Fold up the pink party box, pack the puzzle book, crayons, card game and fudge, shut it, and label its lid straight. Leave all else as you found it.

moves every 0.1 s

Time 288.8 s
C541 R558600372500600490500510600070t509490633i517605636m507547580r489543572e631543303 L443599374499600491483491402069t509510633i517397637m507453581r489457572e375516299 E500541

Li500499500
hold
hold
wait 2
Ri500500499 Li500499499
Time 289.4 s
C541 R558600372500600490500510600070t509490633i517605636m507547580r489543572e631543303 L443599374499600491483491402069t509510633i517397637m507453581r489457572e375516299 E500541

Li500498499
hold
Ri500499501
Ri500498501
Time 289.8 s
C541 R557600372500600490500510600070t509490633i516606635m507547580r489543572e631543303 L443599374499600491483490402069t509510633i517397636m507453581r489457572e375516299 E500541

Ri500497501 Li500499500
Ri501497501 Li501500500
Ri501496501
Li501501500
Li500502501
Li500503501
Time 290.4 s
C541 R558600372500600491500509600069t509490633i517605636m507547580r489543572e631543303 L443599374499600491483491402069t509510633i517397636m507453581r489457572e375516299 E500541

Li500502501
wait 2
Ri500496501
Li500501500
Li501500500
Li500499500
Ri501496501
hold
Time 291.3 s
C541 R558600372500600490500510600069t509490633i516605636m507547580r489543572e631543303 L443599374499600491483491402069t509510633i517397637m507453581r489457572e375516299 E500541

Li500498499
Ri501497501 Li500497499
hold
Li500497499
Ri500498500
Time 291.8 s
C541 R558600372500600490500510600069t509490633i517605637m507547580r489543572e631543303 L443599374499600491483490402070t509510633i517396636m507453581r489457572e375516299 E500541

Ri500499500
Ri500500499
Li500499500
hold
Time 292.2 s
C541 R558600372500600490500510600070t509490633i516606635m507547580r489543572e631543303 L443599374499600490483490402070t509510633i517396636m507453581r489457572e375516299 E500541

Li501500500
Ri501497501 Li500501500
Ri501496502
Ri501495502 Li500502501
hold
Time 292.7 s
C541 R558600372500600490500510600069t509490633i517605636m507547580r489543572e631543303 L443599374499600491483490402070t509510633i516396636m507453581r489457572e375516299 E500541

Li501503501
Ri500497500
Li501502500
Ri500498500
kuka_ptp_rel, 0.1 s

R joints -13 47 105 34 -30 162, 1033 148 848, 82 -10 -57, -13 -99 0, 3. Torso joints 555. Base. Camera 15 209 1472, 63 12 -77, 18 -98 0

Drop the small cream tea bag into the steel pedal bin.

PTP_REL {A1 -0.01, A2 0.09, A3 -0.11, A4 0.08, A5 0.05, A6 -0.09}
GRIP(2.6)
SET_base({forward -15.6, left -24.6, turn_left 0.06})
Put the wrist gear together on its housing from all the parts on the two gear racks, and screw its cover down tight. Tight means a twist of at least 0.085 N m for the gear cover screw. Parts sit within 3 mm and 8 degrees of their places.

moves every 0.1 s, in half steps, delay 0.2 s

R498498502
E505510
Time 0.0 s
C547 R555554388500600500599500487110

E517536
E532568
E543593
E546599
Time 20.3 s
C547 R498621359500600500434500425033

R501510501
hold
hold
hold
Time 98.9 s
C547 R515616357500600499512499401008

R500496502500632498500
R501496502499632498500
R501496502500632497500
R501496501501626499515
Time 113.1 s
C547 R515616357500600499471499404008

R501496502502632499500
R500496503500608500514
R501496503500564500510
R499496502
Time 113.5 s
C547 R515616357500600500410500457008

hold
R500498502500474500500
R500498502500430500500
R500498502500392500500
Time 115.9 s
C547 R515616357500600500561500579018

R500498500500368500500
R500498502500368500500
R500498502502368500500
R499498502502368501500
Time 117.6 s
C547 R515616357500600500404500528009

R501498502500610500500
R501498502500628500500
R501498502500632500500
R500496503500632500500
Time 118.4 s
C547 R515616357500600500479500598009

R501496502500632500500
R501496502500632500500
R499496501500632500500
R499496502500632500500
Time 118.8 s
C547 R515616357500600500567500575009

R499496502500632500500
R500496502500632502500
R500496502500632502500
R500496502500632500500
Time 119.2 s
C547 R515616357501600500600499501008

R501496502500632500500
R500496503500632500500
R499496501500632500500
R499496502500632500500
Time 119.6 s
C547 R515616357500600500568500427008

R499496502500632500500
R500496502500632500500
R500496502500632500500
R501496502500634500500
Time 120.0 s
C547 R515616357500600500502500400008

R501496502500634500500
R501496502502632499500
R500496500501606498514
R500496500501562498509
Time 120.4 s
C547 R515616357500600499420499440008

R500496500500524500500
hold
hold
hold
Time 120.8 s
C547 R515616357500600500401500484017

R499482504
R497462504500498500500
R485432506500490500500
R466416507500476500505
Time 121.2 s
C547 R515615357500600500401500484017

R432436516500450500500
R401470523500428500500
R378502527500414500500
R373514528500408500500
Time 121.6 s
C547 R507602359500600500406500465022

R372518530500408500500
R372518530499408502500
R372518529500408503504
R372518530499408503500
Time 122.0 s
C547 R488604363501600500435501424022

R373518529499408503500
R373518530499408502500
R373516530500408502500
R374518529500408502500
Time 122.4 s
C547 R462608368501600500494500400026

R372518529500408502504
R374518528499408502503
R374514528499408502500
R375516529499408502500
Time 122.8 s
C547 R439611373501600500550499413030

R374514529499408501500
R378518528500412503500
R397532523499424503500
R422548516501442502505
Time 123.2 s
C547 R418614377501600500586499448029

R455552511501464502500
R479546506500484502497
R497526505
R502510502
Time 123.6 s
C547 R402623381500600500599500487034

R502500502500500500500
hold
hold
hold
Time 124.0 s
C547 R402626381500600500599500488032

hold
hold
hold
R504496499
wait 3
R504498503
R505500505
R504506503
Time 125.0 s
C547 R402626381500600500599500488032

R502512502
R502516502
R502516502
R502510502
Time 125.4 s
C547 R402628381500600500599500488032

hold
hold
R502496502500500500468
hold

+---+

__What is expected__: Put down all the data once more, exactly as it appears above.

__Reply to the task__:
Fold up the pink party box, pack the puzzle book, crayons, card game and fudge, shut it, and label its lid straight. Leave all else as you found it.

moves every 0.1 s

Time 288.8 s
C541 R558600372500600490500510600070t509490633i517605636m507547580r489543572e631543303 L443599374499600491483491402069t509510633i517397637m507453581r489457572e375516299 E500541

Li500499500
hold
hold
wait 2
Ri500500499 Li500499499
Time 289.4 s
C541 R558600372500600490500510600070t509490633i517605636m507547580r489543572e631543303 L443599374499600491483491402069t509510633i517397637m507453581r489457572e375516299 E500541

Li500498499
hold
Ri500499501
Ri500498501
Time 289.8 s
C541 R557600372500600490500510600070t509490633i516606635m507547580r489543572e631543303 L443599374499600491483490402069t509510633i517397636m507453581r489457572e375516299 E500541

Ri500497501 Li500499500
Ri501497501 Li501500500
Ri501496501
Li501501500
Li500502501
Li500503501
Time 290.4 s
C541 R558600372500600491500509600069t509490633i517605636m507547580r489543572e631543303 L443599374499600491483491402069t509510633i517397636m507453581r489457572e375516299 E500541

Li500502501
wait 2
Ri500496501
Li500501500
Li501500500
Li500499500
Ri501496501
hold
Time 291.3 s
C541 R558600372500600490500510600069t509490633i516605636m507547580r489543572e631543303 L443599374499600491483491402069t509510633i517397637m507453581r489457572e375516299 E500541

Li500498499
Ri501497501 Li500497499
hold
Li500497499
Ri500498500
Time 291.8 s
C541 R558600372500600490500510600069t509490633i517605637m507547580r489543572e631543303 L443599374499600491483490402070t509510633i517396636m507453581r489457572e375516299 E500541

Ri500499500
Ri500500499
Li500499500
hold
Time 292.2 s
C541 R558600372500600490500510600070t509490633i516606635m507547580r489543572e631543303 L443599374499600490483490402070t509510633i517396636m507453581r489457572e375516299 E500541

Li501500500
Ri501497501 Li500501500
Ri501496502
Ri501495502 Li500502501
hold
Time 292.7 s
C541 R558600372500600490500510600069t509490633i517605636m507547580r489543572e631543303 L443599374499600491483490402070t509510633i516396636m507453581r489457572e375516299 E500541

Li501503501
Ri500497500
Li501502500
Ri500498500
kuka_ptp_rel, 0.1 s

R joints -13 47 105 34 -30 162, 1033 148 848, 82 -10 -57, -13 -99 0, 3. Torso joints 555. Base. Camera 15 209 1472, 63 12 -77, 18 -98 0

Drop the small cream tea bag into the steel pedal bin.

PTP_REL {A1 -0.01, A2 0.09, A3 -0.11, A4 0.08, A5 0.05, A6 -0.09}
GRIP(2.6)
SET_base({forward -15.6, left -24.6, turn_left 0.06})
Put the wrist gear together on its housing from all the parts on the two gear racks, and screw its cover down tight. Tight means a twist of at least 0.085 N m for the gear cover screw. Parts sit within 3 mm and 8 degrees of their places.

moves every 0.1 s, in half steps, delay 0.2 s

R498498502
E505510
Time 0.0 s
C547 R555554388500600500599500487110

E517536
E532568
E543593
E546599
Time 20.3 s
C547 R498621359500600500434500425033

R501510501
hold
hold
hold
Time 98.9 s
C547 R515616357500600499512499401008

R500496502500632498500
R501496502499632498500
R501496502500632497500
R501496501501626499515
Time 113.1 s
C547 R515616357500600499471499404008

R501496502502632499500
R500496503500608500514
R501496503500564500510
R499496502
Time 113.5 s
C547 R515616357500600500410500457008

hold
R500498502500474500500
R500498502500430500500
R500498502500392500500
Time 115.9 s
C547 R515616357500600500561500579018

R500498500500368500500
R500498502500368500500
R500498502502368500500
R499498502502368501500
Time 117.6 s
C547 R515616357500600500404500528009

R501498502500610500500
R501498502500628500500
R501498502500632500500
R500496503500632500500
Time 118.4 s
C547 R515616357500600500479500598009

R501496502500632500500
R501496502500632500500
R499496501500632500500
R499496502500632500500
Time 118.8 s
C547 R515616357500600500567500575009

R499496502500632500500
R500496502500632502500
R500496502500632502500
R500496502500632500500
Time 119.2 s
C547 R515616357501600500600499501008

R501496502500632500500
R500496503500632500500
R499496501500632500500
R499496502500632500500
Time 119.6 s
C547 R515616357500600500568500427008

R499496502500632500500
R500496502500632500500
R500496502500632500500
R501496502500634500500
Time 120.0 s
C547 R515616357500600500502500400008

R501496502500634500500
R501496502502632499500
R500496500501606498514
R500496500501562498509
Time 120.4 s
C547 R515616357500600499420499440008

R500496500500524500500
hold
hold
hold
Time 120.8 s
C547 R515616357500600500401500484017

R499482504
R497462504500498500500
R485432506500490500500
R466416507500476500505
Time 121.2 s
C547 R515615357500600500401500484017

R432436516500450500500
R401470523500428500500
R378502527500414500500
R373514528500408500500
Time 121.6 s
C547 R507602359500600500406500465022

R372518530500408500500
R372518530499408502500
R372518529500408503504
R372518530499408503500
Time 122.0 s
C547 R488604363501600500435501424022

R373518529499408503500
R373518530499408502500
R373516530500408502500
R374518529500408502500
Time 122.4 s
C547 R462608368501600500494500400026

R372518529500408502504
R374518528499408502503
R374514528499408502500
R375516529499408502500
Time 122.8 s
C547 R439611373501600500550499413030

R374514529499408501500
R378518528500412503500
R397532523499424503500
R422548516501442502505
Time 123.2 s
C547 R418614377501600500586499448029

R455552511501464502500
R479546506500484502497
R497526505
R502510502
Time 123.6 s
C547 R402623381500600500599500487034

R502500502500500500500
hold
hold
hold
Time 124.0 s
C547 R402626381500600500599500488032

hold
hold
hold
R504496499
wait 3
R504498503
R505500505
R504506503
Time 125.0 s
C547 R402626381500600500599500488032

R502512502
R502516502
R502516502
R502510502
Time 125.4 s
C547 R402628381500600500599500488032

hold
hold
R502496502500500500468
hold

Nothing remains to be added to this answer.